Donald Tusk obawia się "kapitulacji Ukrainy". Mocne słowa Premiera!

Donald Trump prowadzi rozmowy dotyczące zakończenia konfliktu na Ukrainie. Tymczasem Donald Tusk ma w tej sprawie poważne obawy.
Amerykański prezydent rozmawiał telefonicznie z Władimirem Putinem i ma się też z nim spotkać osobiście. Jak twierdzi, do bezpośrednich rozmów dojdzie jeszcze w lutym 2025 r.
Trump rozmawiał też z Wołodymyrem Zełenskim i jak wynika z relacji prezydenta USA, Ukraina nie będzie miała za wiele do powiedzenia. Padły też słowa o tym, że "Zełenski miał trzy lata na prowadzenie takich rozmów i wówczas Kijów "miałby miejsce przy stole [negocjacyjnym]"" [więcej na ten temat TUTAJ]
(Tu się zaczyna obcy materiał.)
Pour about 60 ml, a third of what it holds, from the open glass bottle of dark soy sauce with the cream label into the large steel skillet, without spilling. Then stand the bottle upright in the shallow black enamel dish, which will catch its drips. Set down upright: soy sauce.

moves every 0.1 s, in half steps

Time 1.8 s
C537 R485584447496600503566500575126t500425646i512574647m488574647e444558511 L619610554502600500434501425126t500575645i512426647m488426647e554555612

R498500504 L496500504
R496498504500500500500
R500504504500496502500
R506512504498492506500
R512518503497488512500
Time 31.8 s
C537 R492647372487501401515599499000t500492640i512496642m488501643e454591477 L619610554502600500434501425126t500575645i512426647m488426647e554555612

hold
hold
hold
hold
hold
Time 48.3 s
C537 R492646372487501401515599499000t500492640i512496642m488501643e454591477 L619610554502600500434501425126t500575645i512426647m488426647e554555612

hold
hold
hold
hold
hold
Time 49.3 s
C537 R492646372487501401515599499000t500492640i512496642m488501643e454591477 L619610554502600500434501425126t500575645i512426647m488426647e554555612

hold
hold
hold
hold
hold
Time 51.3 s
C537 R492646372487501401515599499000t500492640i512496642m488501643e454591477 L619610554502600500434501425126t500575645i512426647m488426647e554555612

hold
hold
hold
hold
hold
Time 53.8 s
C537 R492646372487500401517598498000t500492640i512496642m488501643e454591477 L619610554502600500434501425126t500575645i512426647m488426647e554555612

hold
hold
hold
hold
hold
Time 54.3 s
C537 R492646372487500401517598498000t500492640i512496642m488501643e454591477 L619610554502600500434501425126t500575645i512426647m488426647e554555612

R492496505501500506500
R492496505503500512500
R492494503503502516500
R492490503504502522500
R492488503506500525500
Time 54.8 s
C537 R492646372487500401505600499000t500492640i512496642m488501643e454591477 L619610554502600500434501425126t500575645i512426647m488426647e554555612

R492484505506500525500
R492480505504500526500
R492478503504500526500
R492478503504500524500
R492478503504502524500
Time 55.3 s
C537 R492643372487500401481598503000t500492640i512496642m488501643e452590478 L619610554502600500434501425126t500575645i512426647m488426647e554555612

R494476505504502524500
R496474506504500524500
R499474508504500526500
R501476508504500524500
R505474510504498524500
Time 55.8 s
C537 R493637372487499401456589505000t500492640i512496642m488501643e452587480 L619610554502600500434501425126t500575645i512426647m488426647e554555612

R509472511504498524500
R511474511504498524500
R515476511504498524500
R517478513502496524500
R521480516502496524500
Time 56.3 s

Istnieje zatem obawa, że pokój zostanie zawarty "ponad" głową Ukrainy i na niekorzystnych dla niej warunkach. Tego zaś obawia się polski Premier.
Wymuszona kapitulacja Ukrainy oznaczałaby kapitulację całej wspólnoty Zachodu. Ze wszystkimi tego konsekwencjami. I niech nikt nie udaje, że tego nie widzi.
- napisał Donald Tusk.
Pod postem Premiera pojawiło się już ponad półtora tysiąca komentarzy. Wiele osób zgadza się z Donaldem Tuskiem, inni zaś radzą mu by w końcu przestał zajmować się Ukrainą, a zainteresował własnym krajem.